The specific projects we develop are:
- Clinical and genetic spectrum of Myomatrix and Myonucleus-related diseases: using state of the art medium to high throughput techniques (WES, WGS, RNA-seq) we pursue the identification of new genes and variants for patients orphan of molecular diagnosis in close interaction with the NMD reference center Paris-Nord/Est/Ile de France (B Eymard), the Filnemus network, the ERN Euro-NMD as well as the European consortium Solve RD (H2020 grant 2018-2022). The goal of this axis is ultimately to transfer the knowledge acquired to diagnostic procedures in reference laboratories (e.g., Cardio-& Myogenetic Functional Unit, Hospital Pitié-Salpêtrière; Biochemistry & Molecular Genetics Laboratory, Institut Cochin).
- Natural history of these diseases via national and international patient registries: we further expand the patient recruitment/inclusion in national and international registries and explore in depth the natural history of our disease of interest in order to identify diagnosis and prognosis readouts and biomarkers.

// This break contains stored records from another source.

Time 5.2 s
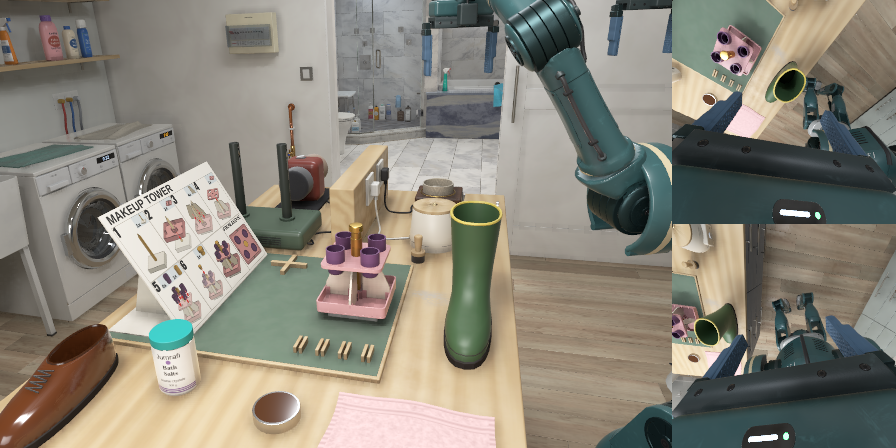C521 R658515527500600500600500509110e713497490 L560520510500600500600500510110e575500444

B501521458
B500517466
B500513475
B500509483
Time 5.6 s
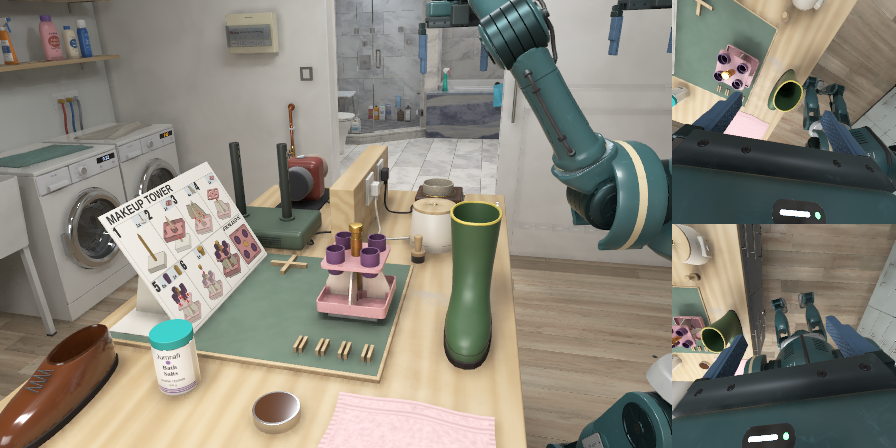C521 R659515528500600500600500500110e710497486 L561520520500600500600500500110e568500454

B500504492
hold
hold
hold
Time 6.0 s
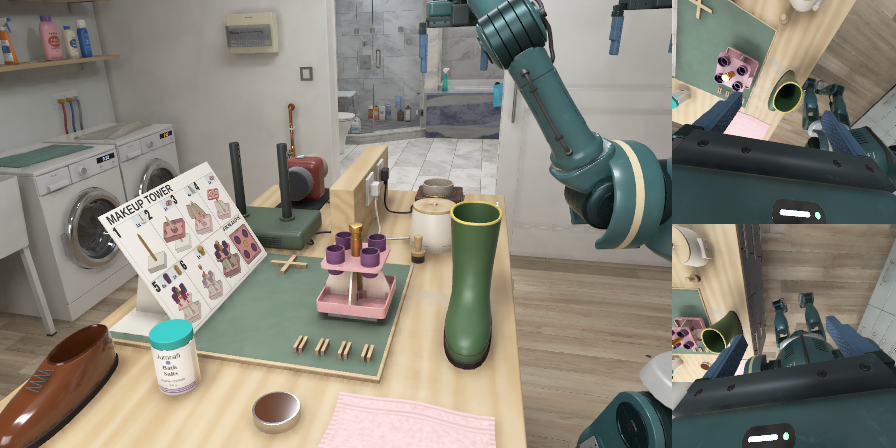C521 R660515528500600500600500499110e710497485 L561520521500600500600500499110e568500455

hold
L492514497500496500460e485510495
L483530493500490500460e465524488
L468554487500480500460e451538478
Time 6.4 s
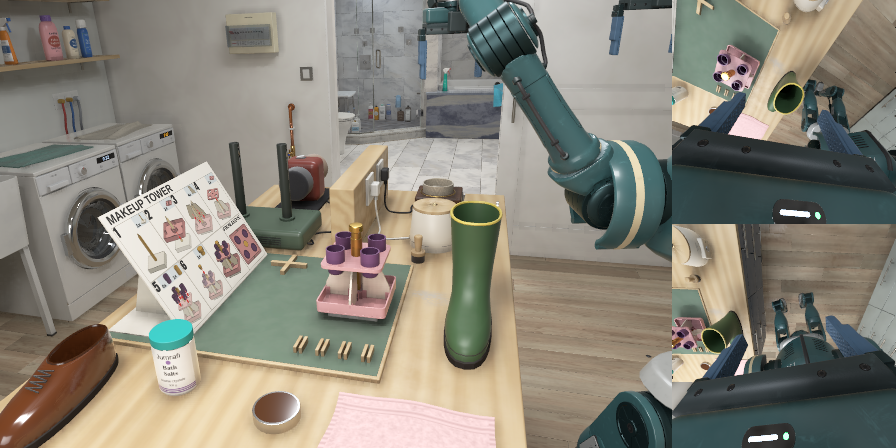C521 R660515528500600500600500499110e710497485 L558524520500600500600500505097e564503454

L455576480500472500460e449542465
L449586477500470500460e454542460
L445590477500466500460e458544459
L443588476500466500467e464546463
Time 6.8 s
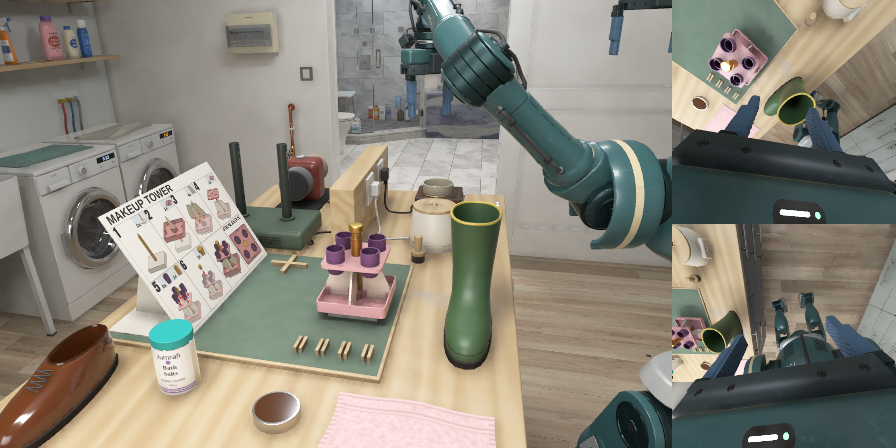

- Deciphering the structure & function of Myomatrix and Myonucleus in health and disease: using the different cellular and animal models available as well as novel models when needed, we aim to decipher further the structure and function of proteins currently known but also of new candidates identified through our investigations, i.e. A-type lamins and related nuclear envelope components, Collagen VI and related extracellular matrix components. In particular, signaling pathways and molecular pathomechanisms are investigated in order to identify relevant and innovative therapeutic targets.
Regarding translation and patient benefit, these different research axes allow us to identify and characterize new genes, phenotypical spectra, related pathomechanisms and therapeutic targets.